You have to endure playing simple, nerdy songs like Hot Crossed Buns or Ode To Joy when what you really want to play is the latest song from The Plain White Tees. If you have an ear for music and those songs in your head don’t yet match your ability, it can be all the more frustrating.
But everyone needs to start somewhere. You can’t just pick up a guitar and instantly become Bonnie Raitt or Jimmy Paige, and we all know that playing the Guitar Hero is not the real thing.
What if…. what if, after hearing the opening chords of “Blackbird” by the Beatles, or “What It’s Like” by Everlast, I could just pick up a six-string, start strumming and sound just like that?
So, if I could instantly download a skill into my brain and body ala Matrix style, it would be the ability to play a mean guitar. No, not even a mean guitar. I’d be happy with knowing enough chords to be considered entertaining around a campfire.
I know the guitar is difficult. It takes more than having a garage and knowing a few chords for most to be really good at it. But playing guitar seems to be the most approachable, liberating instrument there is.
The guitar is my son Nathan’s third instrument. Back in the second grade, Nathan was gently fired by his piano teacher after less than two years of lessons.

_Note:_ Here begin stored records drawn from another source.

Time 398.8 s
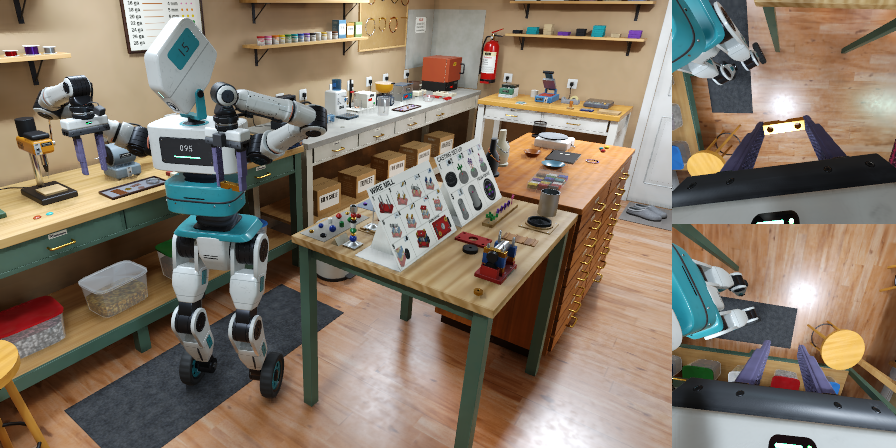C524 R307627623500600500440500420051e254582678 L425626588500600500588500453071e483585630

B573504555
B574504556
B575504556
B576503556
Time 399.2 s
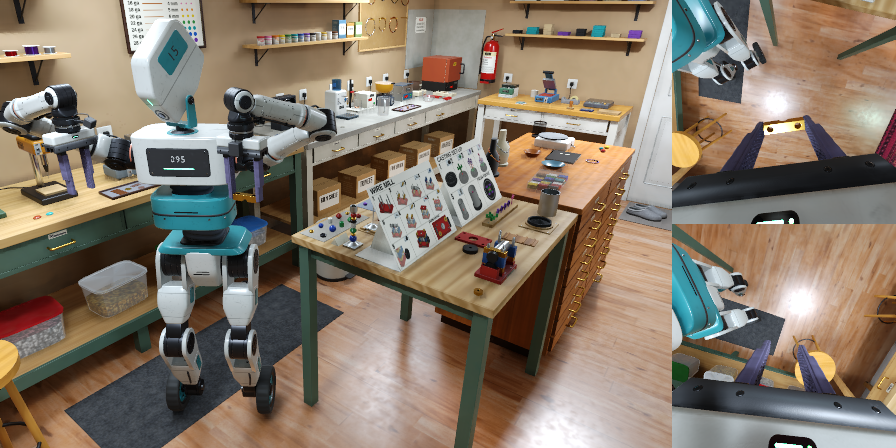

It’s not that he didn’t have an ear for music. He could plunk out a Rachmaninoff tune or the theme to Harry Potter with all its sharps and flats on one finger, but no one was going to tell him about correct hand positioning or posture at the keyboard, or what a C Major scale should sound like.
As she left our house the for last time, this demure woman in a stiff skirt and buttoned up blouse reassured me: “Don’t worry. He has the music inside him. He has to find the instrument he loves. And let him get a little older.”
Or, maybe it was the right teacher that hooks you to an instrument. Nathan is now on the threshold of his teen years. After four months of guitar lessons, Nathan is a little more receptive to taking direction from a guitar teacher than a piano teacher. But he still wants to play the guitar like Johnny Ramone. Now.
One day, Nathan comes into the kitchen.
“Mom, what does this sound like?”
Nathan breaks into a simple guitar riff, than bangs on his guitar quickly two times. As he plays, his brown eyes lock on me, eyebrows raised, mouth hanging open. An expression that reads, is this cool, or what?
“Of course I know what that is. It’s Blister in the Sun by the Violent Femmes!”
A little smile. “Yeah!”
Each week, we get treated to a mini jam session that is Nathan’s guitar lessons. Guitar teachers are a completely different animal than piano teachers.
Tuesday nights go like this: as Nathan wolfs down some dinner straight after two hours of religious school instruction, the doorbell rings. It’s Nathan’s guitar teacher. Nathan’s teacher can’t be more than 26. He works all day with at-risk youth. He has spiked short hair and a pierced tongue and one of those black plug earrings. Nathan’s guitar teacher is definitely not a piano teacher.
My husband has a very healthy, heterosexual admiration of this young man. Also a guitar-playing wannabe, he is in complete rock-star admiration as he listens to him warm up. Now, that’s what years of playing the guitar can sound like. Once a week, for 30 minutes, we have in our midst, a real guitarist who is in a real rock band.
Nathan has a long way to the top if he wants to rock and roll. But he is getting there. He can play the basic chords to Hotel California and I can slowly sing each bar, as he searches for the next chord, as I make dinner. And, he knows – of course – a standard blues riff. And Louie Louie. And Tequila!
I still have to nudge him to practice what his teacher actually wants him to practice, which is Amazing Grace. And I have to wonder: Did Jimi Hendrix’s mother have to nudge him to practice? Or Eddie van Halen’s mom? Or .. did Eric Clapton’s mom bug him about cutting his nails before playing?
Probably not. But they probably didn’t want to play the guitar as badly as I do.